If anything, humanity is an excellent example of alignment failure considering we have discovered the true utility function of our creator and decided to ignore it anyway and side with proxy values such as love/empathy/curiosity etc.
Our creator doesn’t have a utility function in any meaningful sense of the term. Genes that adapt best for survival and reproduction propagate through the population, but it’s competitive. Evolution doesn’t have goals, and in fact from the standpoint of individual genes (where evolution works) it is entirely a zero-sum game.
Or we are waiting to be outbred by those who didn’t. A few centuries ago, the vast majority of people were herders or farmers who had as many kids as they could feed. Their actions were aligned with maximization of their inclusive genetic fitness. We are the exception, not the rule.
When I look at the world today, it really doesn’t seem like a ship steered by evolution. (Instead it is a ship steered by no one, chaotically drifting.) Maybe if there is economic and technological stagnation for ten thousand years, then maybe evolution will get back in the drivers seat and continue the long slow process of aligning humans… but I think that’s very much not the most probable outcome.
I agree with the first two paragraphs here. :)
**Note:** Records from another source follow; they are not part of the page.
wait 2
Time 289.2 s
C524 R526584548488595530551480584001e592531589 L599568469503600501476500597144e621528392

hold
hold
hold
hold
Indeed, these are items on a ‘high-level reasons not to be maximally pessimistic about AGI’ list I made for some friends three years ago. Maybe I’ll post that on LW in the next week or two.
I share Eliezer’s pessimism, but I worry that some people only have negative factors bouncing around in their minds, and not positive factors, and that this is making them overshoot Eliezer’s ‘seems very dire’ and go straight to ‘seems totally hopeless’. (Either with regard to alignment research, or with regard to the whole problem. Maybe also related to the tendency IME for people to either assume a problem is easy or impossible, without much room in between.)
I agree. This wasn’t meant as an object level discussion of whether the “alignment is doomed” claim is true. What I’d hopes to convey is that, even if the research is on the wrong track, we can still massively increase the chances of a good outcome, using some of the options I described
That said, I don’t think Starship is a good analogy. We already knew that such a rocket can work in theory, so it was a matter of engineering, experimentation, and making a big organization work. What if a closer analogy to seeing alignment solved was seeing a proof of P=NP this year?
It doesn’t seem credible for AIs to be more aligned with researchers than researchers are aligned with each other, or with the general population.
Maybe that’s ‘gloomy’ but thats no different than how human affairs have progressed since the first tribes were established. From the viewpoint of broader society it’s more of positive development to understand there’s an upper limit for how much alignment efforts can expect to yield. So that resources are allocated properly to their most beneficial usage.